Vincent chuckles. ‘What you going to do with that?’
‘Don’t tempt me.’
‘You’re a fanny, Frank. Your da was a fanny.’
Beside his father, Scott looks as if he’s about to puke.
‘Go,’ Frank whispers.
‘Don’t, son,’ Vincent says and, with a strength Frank cannot even begin to comprehend, he heaves the heavy oak table into the wall. Nothing now separates the three of them. Frank brandishes the bottle and steps in front of his son.
A man enters the kitchen.
He looks older than Frank. Jowls and chins and grey-speckled stubble, a belly peeking from beneath a stained T-shirt. Frank is momentarily confused, but then he sees the man’s leg. He’s wearing cut-off sweat pants and there, above his right knee, disappearing up towards his groin: smooth, thick welds of scar tissue.
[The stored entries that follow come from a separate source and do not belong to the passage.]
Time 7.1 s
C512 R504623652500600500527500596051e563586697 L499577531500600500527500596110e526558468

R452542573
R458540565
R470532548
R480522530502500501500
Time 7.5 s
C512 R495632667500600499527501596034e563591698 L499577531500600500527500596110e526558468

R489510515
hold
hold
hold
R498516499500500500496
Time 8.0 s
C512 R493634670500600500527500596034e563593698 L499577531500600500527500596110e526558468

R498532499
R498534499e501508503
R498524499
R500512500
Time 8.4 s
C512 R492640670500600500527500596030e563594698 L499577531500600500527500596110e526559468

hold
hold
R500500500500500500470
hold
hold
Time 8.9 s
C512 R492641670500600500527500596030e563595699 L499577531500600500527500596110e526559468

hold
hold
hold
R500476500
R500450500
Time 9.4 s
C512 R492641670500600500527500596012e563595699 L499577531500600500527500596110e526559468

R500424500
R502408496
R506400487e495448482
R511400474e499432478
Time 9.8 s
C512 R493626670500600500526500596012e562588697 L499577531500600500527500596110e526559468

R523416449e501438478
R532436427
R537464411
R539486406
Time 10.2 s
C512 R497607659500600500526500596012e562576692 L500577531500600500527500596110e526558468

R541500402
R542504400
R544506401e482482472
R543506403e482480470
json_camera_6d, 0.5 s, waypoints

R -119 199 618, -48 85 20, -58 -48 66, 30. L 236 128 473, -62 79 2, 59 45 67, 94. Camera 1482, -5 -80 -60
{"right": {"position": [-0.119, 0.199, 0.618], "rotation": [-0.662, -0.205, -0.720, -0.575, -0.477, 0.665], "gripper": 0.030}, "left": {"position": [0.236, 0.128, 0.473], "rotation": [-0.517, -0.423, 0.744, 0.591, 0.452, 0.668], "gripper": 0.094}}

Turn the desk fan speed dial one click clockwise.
Alan is wearing headphones and hasn’t heard a thing.
His surprise, when he becomes aware of the melodrama unfolding in his kitchen, reminds Frank of the TV soaps he pretends to his wife he doesn’t also enjoy. Behind his thick glasses, Alan’s eyes dart between the three of them. When he grins that bloodless grin of his, all the years between then and now concertina into dust. The cassette Walkman he is listening to is a museum piece snapped to the elasticated waist of his cut-offs; bright orange foam headphones attached to a thin metal headband. Frank catches a snippet of Kate Bush’s ‘Running up that Hill’ when Alan tugs them off.